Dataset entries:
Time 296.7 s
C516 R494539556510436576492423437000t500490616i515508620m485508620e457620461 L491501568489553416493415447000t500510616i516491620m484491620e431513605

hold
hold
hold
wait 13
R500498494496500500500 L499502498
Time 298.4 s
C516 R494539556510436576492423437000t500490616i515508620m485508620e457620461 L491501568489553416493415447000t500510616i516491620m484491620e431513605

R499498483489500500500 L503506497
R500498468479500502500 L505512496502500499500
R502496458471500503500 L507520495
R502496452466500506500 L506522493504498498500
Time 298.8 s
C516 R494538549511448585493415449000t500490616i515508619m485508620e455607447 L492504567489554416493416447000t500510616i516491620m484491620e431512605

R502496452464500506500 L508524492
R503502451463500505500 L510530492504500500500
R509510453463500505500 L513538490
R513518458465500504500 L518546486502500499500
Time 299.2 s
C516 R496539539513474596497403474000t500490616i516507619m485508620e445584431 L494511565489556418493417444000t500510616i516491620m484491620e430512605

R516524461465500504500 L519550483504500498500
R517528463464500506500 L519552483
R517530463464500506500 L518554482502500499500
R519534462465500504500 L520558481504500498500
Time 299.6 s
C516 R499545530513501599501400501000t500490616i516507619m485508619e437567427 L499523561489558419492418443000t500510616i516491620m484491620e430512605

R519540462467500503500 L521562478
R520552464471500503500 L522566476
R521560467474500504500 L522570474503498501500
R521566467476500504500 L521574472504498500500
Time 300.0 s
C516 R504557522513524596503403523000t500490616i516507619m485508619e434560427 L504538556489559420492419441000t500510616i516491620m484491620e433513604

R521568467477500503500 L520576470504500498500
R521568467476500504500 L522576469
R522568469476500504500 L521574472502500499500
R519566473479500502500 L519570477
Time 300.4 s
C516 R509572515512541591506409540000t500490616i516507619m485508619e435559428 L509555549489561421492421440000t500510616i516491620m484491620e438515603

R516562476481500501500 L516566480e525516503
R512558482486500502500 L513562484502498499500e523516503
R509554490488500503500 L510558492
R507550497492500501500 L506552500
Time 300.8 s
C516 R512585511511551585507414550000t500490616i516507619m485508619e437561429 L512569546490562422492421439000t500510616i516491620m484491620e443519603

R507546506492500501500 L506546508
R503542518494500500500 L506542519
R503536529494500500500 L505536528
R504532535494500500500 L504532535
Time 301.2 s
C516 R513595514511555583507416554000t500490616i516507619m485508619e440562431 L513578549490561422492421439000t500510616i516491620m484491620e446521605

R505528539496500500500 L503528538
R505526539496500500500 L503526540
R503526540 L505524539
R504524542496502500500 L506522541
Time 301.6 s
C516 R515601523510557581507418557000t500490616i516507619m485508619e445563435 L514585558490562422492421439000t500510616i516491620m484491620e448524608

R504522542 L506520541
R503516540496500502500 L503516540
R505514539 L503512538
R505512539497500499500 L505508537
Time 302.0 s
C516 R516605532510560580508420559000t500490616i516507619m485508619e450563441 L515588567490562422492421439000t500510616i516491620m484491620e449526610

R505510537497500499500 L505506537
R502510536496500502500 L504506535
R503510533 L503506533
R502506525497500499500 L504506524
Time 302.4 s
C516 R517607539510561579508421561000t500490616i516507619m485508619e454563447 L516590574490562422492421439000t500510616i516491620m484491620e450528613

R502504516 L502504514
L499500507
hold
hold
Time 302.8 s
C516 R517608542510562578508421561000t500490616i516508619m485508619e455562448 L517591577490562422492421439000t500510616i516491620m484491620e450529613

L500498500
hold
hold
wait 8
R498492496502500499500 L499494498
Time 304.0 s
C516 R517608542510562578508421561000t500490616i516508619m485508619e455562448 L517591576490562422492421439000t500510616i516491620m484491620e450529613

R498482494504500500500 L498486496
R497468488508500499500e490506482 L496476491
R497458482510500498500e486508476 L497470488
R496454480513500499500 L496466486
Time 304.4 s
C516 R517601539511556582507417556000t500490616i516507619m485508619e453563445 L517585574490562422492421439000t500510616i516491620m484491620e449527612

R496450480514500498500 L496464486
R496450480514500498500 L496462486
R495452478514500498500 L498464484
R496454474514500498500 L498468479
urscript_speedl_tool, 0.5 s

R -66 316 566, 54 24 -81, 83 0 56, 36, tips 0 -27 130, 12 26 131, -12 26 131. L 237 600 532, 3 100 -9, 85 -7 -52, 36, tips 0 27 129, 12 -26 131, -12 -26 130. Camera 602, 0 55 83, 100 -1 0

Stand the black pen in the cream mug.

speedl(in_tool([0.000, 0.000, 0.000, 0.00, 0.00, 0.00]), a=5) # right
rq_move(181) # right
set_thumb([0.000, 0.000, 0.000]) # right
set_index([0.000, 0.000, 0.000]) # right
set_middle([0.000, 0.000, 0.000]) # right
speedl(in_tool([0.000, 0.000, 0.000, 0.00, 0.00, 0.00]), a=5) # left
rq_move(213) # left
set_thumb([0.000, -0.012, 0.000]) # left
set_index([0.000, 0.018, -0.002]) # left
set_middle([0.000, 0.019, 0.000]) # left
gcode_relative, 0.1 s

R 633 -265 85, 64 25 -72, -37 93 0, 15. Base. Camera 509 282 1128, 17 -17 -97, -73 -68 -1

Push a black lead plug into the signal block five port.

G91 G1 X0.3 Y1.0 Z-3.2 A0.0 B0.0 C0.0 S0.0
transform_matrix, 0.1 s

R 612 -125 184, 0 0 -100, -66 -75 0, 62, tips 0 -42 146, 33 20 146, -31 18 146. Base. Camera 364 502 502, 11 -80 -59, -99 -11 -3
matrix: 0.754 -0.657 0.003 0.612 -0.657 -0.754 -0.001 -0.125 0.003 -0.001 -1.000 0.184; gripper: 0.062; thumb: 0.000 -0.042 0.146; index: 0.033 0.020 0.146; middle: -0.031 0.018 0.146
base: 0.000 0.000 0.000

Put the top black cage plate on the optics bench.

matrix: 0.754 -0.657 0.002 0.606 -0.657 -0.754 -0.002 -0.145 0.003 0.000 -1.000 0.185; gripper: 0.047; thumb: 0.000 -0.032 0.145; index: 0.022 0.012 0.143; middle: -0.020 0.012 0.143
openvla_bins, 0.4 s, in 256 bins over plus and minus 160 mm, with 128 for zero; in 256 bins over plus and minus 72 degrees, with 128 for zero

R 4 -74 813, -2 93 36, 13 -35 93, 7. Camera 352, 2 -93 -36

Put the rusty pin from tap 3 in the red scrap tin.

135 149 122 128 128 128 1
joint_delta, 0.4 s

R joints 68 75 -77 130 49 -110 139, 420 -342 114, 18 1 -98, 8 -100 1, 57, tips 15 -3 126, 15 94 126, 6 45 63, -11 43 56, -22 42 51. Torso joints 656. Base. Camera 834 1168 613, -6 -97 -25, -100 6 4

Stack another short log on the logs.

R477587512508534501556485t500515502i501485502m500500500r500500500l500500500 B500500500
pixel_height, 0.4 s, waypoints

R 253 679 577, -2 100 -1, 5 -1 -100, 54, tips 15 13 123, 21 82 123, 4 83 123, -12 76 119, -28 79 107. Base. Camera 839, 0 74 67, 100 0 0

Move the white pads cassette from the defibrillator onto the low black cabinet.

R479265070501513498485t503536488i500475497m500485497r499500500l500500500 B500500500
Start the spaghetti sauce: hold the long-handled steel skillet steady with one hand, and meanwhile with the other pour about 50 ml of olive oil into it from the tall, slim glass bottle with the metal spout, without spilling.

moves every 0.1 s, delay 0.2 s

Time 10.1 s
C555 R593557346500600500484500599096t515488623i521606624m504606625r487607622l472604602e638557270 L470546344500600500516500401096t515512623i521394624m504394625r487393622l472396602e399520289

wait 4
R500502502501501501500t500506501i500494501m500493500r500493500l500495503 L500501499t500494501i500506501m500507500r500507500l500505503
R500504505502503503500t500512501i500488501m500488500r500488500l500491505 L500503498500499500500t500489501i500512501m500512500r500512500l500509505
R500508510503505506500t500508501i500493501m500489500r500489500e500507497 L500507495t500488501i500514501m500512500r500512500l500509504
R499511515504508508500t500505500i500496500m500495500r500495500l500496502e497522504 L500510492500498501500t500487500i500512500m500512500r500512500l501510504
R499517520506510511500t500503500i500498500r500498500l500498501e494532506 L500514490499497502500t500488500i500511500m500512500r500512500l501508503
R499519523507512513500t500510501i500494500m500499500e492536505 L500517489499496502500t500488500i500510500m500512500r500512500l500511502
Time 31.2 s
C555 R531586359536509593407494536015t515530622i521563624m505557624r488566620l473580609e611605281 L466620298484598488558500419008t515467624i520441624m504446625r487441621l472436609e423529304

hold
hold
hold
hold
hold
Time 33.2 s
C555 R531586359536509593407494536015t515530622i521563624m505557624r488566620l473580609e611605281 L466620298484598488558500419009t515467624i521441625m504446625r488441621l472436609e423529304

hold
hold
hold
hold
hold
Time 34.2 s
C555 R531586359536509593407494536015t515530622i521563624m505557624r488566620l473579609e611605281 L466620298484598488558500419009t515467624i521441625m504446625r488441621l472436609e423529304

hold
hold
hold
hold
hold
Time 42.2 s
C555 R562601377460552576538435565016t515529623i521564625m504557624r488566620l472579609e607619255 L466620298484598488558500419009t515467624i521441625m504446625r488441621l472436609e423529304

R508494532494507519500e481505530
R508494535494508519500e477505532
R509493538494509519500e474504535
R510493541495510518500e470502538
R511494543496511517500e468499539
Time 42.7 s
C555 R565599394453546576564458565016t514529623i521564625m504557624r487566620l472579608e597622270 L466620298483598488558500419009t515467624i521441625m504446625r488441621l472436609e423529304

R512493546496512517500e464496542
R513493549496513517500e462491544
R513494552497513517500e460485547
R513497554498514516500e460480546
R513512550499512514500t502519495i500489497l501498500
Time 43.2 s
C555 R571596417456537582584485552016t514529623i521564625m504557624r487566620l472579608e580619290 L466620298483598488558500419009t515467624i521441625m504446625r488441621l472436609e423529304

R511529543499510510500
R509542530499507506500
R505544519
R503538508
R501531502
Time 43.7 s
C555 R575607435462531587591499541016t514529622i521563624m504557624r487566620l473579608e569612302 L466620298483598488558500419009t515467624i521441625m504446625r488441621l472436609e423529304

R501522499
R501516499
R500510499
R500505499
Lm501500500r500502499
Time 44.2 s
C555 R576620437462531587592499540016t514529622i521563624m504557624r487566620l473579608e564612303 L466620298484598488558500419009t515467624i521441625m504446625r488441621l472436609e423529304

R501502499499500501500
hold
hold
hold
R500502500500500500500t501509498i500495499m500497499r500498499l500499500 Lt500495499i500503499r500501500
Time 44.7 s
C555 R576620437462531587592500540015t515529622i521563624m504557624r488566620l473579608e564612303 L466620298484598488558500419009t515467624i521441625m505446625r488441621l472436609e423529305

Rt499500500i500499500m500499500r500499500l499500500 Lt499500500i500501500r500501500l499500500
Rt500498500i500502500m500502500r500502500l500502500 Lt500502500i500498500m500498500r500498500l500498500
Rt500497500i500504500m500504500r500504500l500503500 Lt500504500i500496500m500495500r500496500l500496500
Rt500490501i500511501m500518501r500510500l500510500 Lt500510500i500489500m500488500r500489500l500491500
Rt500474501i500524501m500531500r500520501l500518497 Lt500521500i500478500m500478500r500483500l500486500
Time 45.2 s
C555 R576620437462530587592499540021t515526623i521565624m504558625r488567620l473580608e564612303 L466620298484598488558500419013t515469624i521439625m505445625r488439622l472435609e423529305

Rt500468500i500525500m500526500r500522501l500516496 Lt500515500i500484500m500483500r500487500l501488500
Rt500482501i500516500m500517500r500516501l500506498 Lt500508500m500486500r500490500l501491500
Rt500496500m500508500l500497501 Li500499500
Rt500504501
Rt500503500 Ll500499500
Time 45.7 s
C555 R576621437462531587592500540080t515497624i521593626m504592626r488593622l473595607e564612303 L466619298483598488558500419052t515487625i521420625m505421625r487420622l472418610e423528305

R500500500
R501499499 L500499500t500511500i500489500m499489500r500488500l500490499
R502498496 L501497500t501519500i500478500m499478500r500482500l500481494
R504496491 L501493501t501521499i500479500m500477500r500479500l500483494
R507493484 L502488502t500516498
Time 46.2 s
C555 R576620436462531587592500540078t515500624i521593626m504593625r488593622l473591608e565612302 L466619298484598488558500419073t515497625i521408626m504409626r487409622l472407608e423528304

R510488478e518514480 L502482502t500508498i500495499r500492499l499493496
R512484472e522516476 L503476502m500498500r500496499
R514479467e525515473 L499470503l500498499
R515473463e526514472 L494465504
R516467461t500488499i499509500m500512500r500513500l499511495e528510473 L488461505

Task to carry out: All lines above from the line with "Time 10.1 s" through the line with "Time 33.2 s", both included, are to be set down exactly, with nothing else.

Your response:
Time 10.1 s
C555 R593557346500600500484500599096t515488623i521606624m504606625r487607622l472604602e638557270 L470546344500600500516500401096t515512623i521394624m504394625r487393622l472396602e399520289

wait 4
R500502502501501501500t500506501i500494501m500493500r500493500l500495503 L500501499t500494501i500506501m500507500r500507500l500505503
R500504505502503503500t500512501i500488501m500488500r500488500l500491505 L500503498500499500500t500489501i500512501m500512500r500512500l500509505
R500508510503505506500t500508501i500493501m500489500r500489500e500507497 L500507495t500488501i500514501m500512500r500512500l500509504
R499511515504508508500t500505500i500496500m500495500r500495500l500496502e497522504 L500510492500498501500t500487500i500512500m500512500r500512500l501510504
R499517520506510511500t500503500i500498500r500498500l500498501e494532506 L500514490499497502500t500488500i500511500m500512500r500512500l501508503
R499519523507512513500t500510501i500494500m500499500e492536505 L500517489499496502500t500488500i500510500m500512500r500512500l500511502
Time 31.2 s
C555 R531586359536509593407494536015t515530622i521563624m505557624r488566620l473580609e611605281 L466620298484598488558500419008t515467624i520441624m504446625r487441621l472436609e423529304

hold
hold
hold
hold
hold
Time 33.2 s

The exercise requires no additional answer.